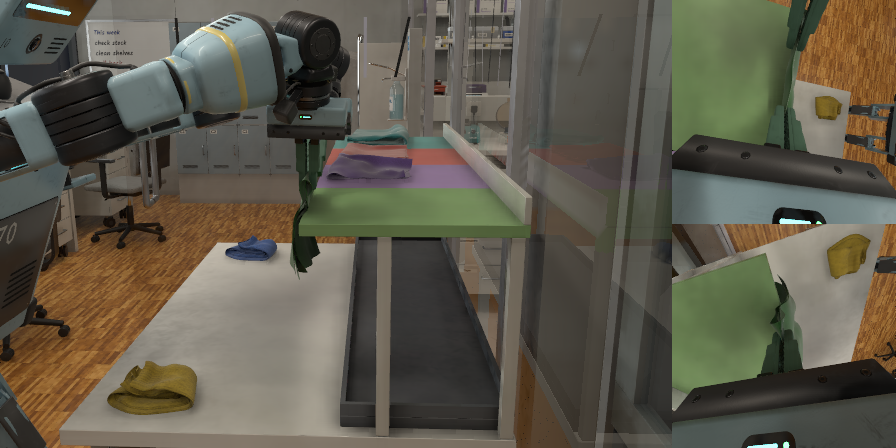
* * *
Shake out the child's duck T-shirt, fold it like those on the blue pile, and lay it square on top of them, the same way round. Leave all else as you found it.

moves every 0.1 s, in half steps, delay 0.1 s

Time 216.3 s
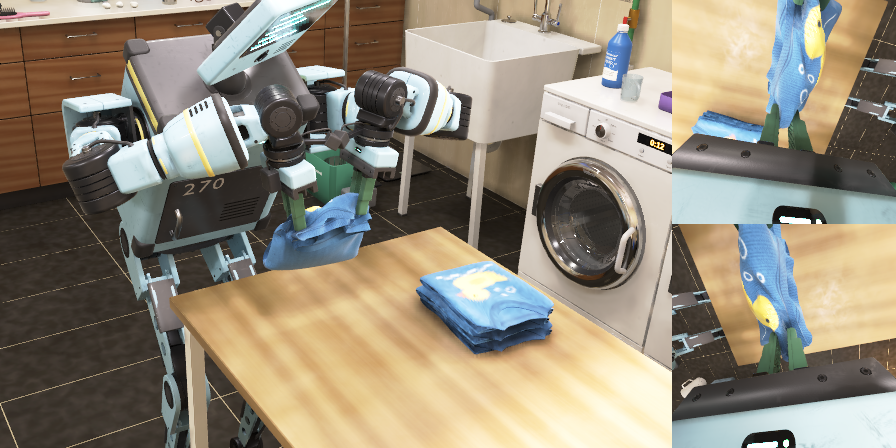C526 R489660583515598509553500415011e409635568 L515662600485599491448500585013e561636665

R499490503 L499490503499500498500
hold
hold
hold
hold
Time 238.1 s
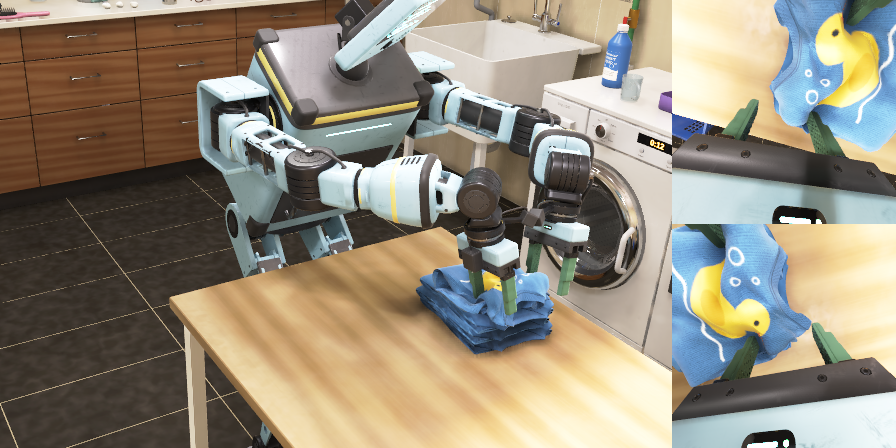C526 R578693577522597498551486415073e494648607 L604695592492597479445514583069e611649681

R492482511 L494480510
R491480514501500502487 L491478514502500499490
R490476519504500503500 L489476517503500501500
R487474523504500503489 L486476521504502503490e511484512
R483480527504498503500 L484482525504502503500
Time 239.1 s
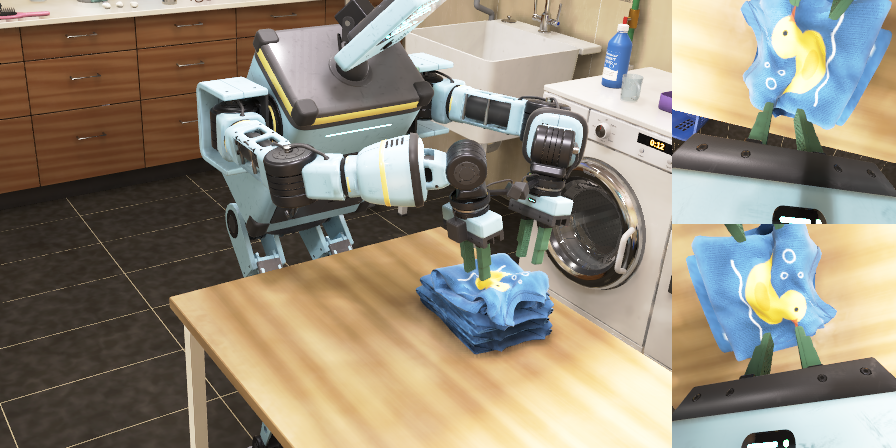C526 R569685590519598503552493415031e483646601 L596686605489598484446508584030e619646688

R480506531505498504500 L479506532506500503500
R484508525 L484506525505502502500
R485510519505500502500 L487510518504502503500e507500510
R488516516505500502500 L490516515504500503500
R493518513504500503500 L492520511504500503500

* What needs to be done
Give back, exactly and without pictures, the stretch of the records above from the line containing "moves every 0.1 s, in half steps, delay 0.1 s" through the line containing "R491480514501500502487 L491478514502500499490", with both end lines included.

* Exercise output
moves every 0.1 s, in half steps, delay 0.1 s

Time 216.3 s
C526 R489660583515598509553500415011e409635568 L515662600485599491448500585013e561636665

R499490503 L499490503499500498500
hold
hold
hold
hold
Time 238.1 s
C526 R578693577522597498551486415073e494648607 L604695592492597479445514583069e611649681

R492482511 L494480510
R491480514501500502487 L491478514502500499490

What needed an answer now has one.